Thanks for any comments.

-- 
Libor Vanek

+-------------------------------------+
| Email:    li...@co...            |
| ICQ:      124529939                 |
| WWW:      http://www.discobolos.net |
| Tel/fax:  +420 541 22 5091, 6293    |
| Mobil:    +420 777 703 642          |
+-------------------------------------+

Re: [Iscsitarget-devel] Write caching - subjective summary

From: Carl R. <car...@gm...> - 2004-10-26 22:33:44

Hi,

> Main problem:
> - without write caching is perfance really bad

Only random writes are slow, sequential writes are not that problem.

> - with write caching you can very easily corrupt your data

Unless you cannot control the caching, yes.

> Data order:
> - as no HDD today guarantees order of requests written to disk (really 
> true?) we should't take care...

Every harddisk with write caching reorders the data to adapt the physical 
circumstances.

> My very own experiences:
> - I run XFS filesystem on >300 Linux servers on SW RAID5
> - administrators are doing REALLY crazy things to system
> - XFS is VERY stable - in fact I haven't seen any filesystem corrupted 
> because incorect shutdown - when I was using ext2/3, I've seen lot of 
> them!

XFS is more mature than ext2/ext3. AFAIK XFS was designed on journaling and 
not like ext3 on a already existing filesystem. Probably the designers have 
taken the caching issues into design.

> - system MUST be using write caching (I can see very big difference (~50%) 
> in write performance if I use disks with 2 or 8 MB cache) => filesystems 
> MUST solve this write cache problem now, no matter if they have iSCSI or 
> SATA or HW/SW RAID as "storage backend"

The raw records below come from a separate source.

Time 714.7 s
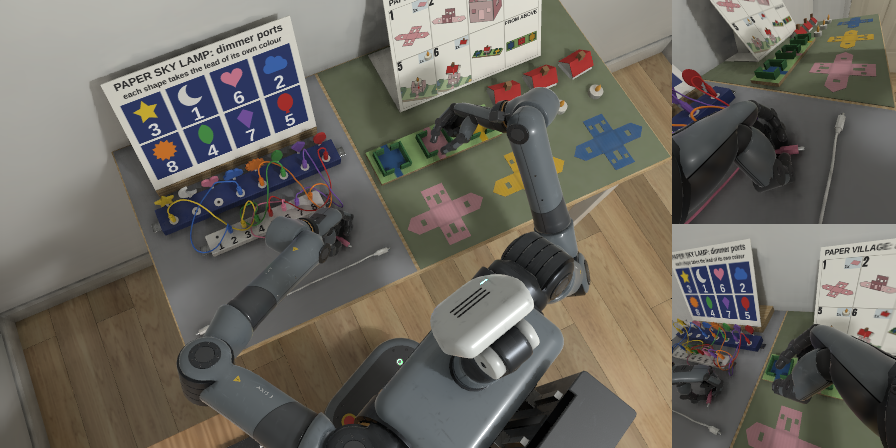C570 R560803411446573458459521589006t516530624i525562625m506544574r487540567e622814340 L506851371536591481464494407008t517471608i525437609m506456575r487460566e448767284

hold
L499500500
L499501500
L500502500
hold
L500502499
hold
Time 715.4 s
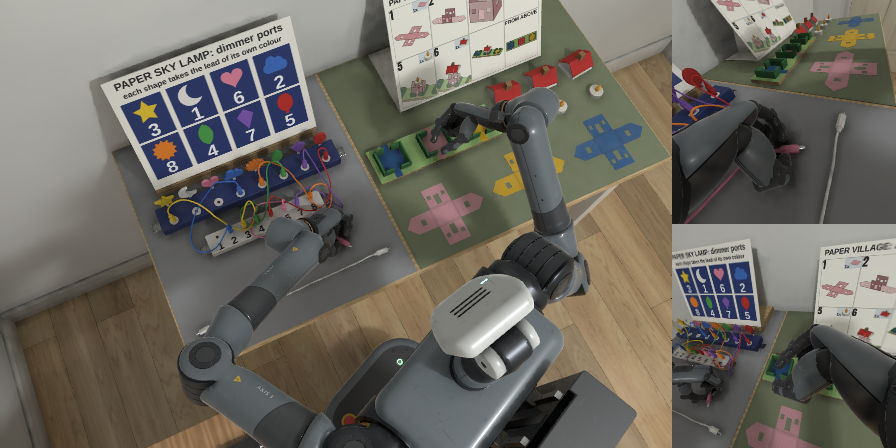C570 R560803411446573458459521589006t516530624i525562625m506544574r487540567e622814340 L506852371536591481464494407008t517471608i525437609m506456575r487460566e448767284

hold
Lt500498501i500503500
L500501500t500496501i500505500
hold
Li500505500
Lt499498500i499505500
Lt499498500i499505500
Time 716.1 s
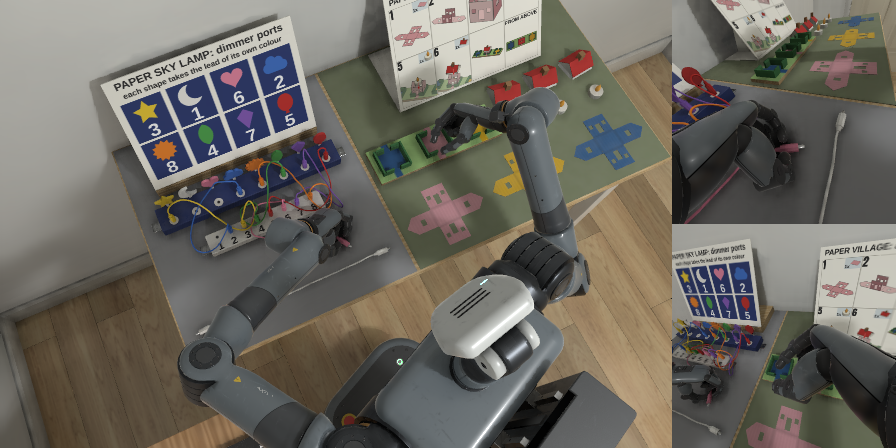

True. And I know some commercial filesystems have solved this.

> Summary:
> - every modern system (OS + fs) must be able to deal with loss of data in 
> write cache
> - but how???

The filesystem has to take care that all critical data is really written to 
disk and the OS has to provide the necessary interface.

> Stupid question:
> - imagine this setup - SW RAID5 (SATA), XFS filesystem, file mounted as 
> loopback device, iSCSI using this loopback device
> - in this setup surely ALREADY is some write caching (at XFS/SW RAID 
> levels), isn't it?

AFAIK, the writes through IET are going write through into the loopback 
file. I don't know if XFS provides any further caching. I used LVM instead 
of a loopback file. But I'll try this, too.

bye
Carl

Re: [Iscsitarget-devel] Write caching - subjective summary

From: Libor V. <li...@co...> - 2004-10-26 22:40:14

>> Data order:
>> - as no HDD today guarantees order of requests written to disk 
>> (really true?) we should't take care...
>
> Every harddisk with write caching reorders the data to adapt the 
> physical circumstances.
>
Are there any HDD without write caching?

>> Summary:
>> - every modern system (OS + fs) must be able to deal with loss of 
>> data in write cache
>> - but how???
>
> The filesystem has to take care that all critical data is really 
> written to disk and the OS has to provide the necessary interface.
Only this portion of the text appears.